ラグビー天理大、涙の初優勝。どうしても負けられない理由があった (2ページ目)
天理大は例年、関東のチームと春・夏に6、7試合ほど行なうことで、自分たちの立ち位置を確認できていた。今季はコロナ禍で関東のチームと対戦することはなかったが、関西大学Aリーグで試合を重ねるごとに課題を修正し、この大学選手権に臨んだ。
「アタックもディフェンスも、結局は『バトル』です。
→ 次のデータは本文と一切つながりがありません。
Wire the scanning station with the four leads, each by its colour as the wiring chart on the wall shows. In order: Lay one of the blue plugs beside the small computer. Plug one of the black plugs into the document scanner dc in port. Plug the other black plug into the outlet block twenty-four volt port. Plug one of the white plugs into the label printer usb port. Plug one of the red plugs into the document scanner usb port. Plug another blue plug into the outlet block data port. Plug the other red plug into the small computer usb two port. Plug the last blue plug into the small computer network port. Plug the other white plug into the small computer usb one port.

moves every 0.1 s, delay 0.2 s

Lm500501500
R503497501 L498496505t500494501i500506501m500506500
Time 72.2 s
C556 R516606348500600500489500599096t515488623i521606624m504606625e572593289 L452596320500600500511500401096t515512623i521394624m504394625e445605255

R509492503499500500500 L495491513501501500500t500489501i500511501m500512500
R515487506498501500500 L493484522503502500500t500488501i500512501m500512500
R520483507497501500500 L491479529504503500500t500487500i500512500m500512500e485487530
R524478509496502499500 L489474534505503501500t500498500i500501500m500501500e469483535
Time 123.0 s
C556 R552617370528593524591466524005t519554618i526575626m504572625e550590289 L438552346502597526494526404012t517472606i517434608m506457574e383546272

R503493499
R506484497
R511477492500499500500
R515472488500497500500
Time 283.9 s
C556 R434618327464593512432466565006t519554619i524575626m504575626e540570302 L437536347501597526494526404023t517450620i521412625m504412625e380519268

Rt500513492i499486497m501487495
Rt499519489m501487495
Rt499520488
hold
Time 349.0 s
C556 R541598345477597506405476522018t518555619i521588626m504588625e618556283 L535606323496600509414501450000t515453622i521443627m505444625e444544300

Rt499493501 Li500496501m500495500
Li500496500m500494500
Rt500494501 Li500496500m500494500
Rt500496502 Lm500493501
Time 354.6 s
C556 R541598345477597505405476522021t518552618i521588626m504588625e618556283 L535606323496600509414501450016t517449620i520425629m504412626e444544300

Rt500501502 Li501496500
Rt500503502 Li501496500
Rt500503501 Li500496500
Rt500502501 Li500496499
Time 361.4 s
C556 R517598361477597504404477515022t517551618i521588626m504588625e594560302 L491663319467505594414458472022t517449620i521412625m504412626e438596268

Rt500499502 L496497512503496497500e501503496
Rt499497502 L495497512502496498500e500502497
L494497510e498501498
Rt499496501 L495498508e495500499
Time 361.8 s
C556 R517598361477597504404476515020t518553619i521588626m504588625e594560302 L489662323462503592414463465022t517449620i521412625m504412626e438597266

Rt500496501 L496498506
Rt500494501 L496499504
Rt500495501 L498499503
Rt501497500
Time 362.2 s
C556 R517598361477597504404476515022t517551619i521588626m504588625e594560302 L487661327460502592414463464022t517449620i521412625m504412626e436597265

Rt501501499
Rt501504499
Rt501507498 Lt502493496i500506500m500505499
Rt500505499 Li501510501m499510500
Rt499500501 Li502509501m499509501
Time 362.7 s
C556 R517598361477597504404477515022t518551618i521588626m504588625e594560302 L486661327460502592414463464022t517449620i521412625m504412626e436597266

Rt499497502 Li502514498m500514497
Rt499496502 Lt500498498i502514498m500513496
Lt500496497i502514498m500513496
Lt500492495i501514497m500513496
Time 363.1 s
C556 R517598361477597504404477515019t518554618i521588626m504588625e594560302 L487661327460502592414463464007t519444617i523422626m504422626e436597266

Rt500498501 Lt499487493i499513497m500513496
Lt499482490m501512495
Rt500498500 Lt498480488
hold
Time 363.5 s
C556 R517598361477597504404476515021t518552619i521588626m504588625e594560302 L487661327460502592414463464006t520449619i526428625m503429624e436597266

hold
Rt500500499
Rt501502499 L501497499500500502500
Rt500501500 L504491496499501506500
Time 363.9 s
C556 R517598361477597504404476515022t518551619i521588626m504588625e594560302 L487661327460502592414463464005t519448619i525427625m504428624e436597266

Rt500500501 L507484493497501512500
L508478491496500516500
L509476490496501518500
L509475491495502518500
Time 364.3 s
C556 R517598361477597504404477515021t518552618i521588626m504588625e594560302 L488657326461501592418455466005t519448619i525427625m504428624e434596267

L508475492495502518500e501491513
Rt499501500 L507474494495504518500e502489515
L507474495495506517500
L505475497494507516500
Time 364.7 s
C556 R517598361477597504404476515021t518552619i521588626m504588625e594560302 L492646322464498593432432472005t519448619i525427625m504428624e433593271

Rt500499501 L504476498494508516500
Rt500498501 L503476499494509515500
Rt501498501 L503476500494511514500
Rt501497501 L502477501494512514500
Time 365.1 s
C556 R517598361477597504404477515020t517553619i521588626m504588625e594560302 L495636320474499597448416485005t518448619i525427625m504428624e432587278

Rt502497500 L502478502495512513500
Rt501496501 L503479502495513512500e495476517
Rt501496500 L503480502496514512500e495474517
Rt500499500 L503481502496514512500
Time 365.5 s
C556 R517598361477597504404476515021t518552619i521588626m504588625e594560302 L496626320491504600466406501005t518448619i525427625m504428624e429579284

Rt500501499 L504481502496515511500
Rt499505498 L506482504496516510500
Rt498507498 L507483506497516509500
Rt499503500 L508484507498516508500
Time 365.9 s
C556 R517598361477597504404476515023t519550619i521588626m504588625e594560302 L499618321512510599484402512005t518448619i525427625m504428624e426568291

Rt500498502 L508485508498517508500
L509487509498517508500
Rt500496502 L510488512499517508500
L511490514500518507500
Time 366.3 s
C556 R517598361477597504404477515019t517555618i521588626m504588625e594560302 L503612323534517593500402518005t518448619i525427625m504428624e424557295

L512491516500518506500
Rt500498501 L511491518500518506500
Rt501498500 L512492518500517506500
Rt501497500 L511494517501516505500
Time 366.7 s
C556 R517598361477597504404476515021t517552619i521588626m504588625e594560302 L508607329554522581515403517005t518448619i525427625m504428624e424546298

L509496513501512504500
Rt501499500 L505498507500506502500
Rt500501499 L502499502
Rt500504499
接点をどこに持って行くか(が大事)」
小松監督は関東勢と対戦する前、ディエンスではより前に出てプレッシャーをかけて、アタックではかつての強みだったフラットなラインを多用するなど、攻守にわたってシステムを修正。その結果、流通経済大(関東リーグ戦2位)に78−17、そして明治大(関東対抗戦1位)に41−15と快勝し、大きな手応えを掴んで決勝の舞台へとやってきた。
早稲田大戦のテーマは、キックを使って相手のFB(フルバック)河瀬諒介(3年)といったランナーにボールを持たせて、敵陣にて「ディフェンスでプレッシャーをかけること」だった。早稲田大キャプテンのNo.8(ナンバーエイト)丸尾崇真(4年)は試合前に「先手を取りたい」と語っていたが、キックオフ直後から主導権を握ったのは、守備で試合のリズムを掴んだ天理大だった。
試合開始早々、天理大はHO(フッカー)佐藤康(3年)とPR(プロップ)小鍛治悠太(4年)が一緒になって相手ボールを奪う。そして前半3分、LO(ロック)アシペリ・モアラ(3年)がラックを越えてマイボールにし、CTB市川敬太(4年)につなげて先制トライを奪った。
さらに前半10分、今度は小鍛治がジャッカルを決めると、その流れでラインアウトからモアラがパワーで押し込んでトライ。ゴールも決めて14−0となり、完全に天理大のペースとなった。
その後も、天理大は持ち前のアタック力を早稲田大に見せつける。とくに中心となっていたのは、1年生から先発として出場してきた4年生のSH(スクラムハーフ)藤原忍、SO(スタンドオフ)松永拓朗、フィフィタの3人だ。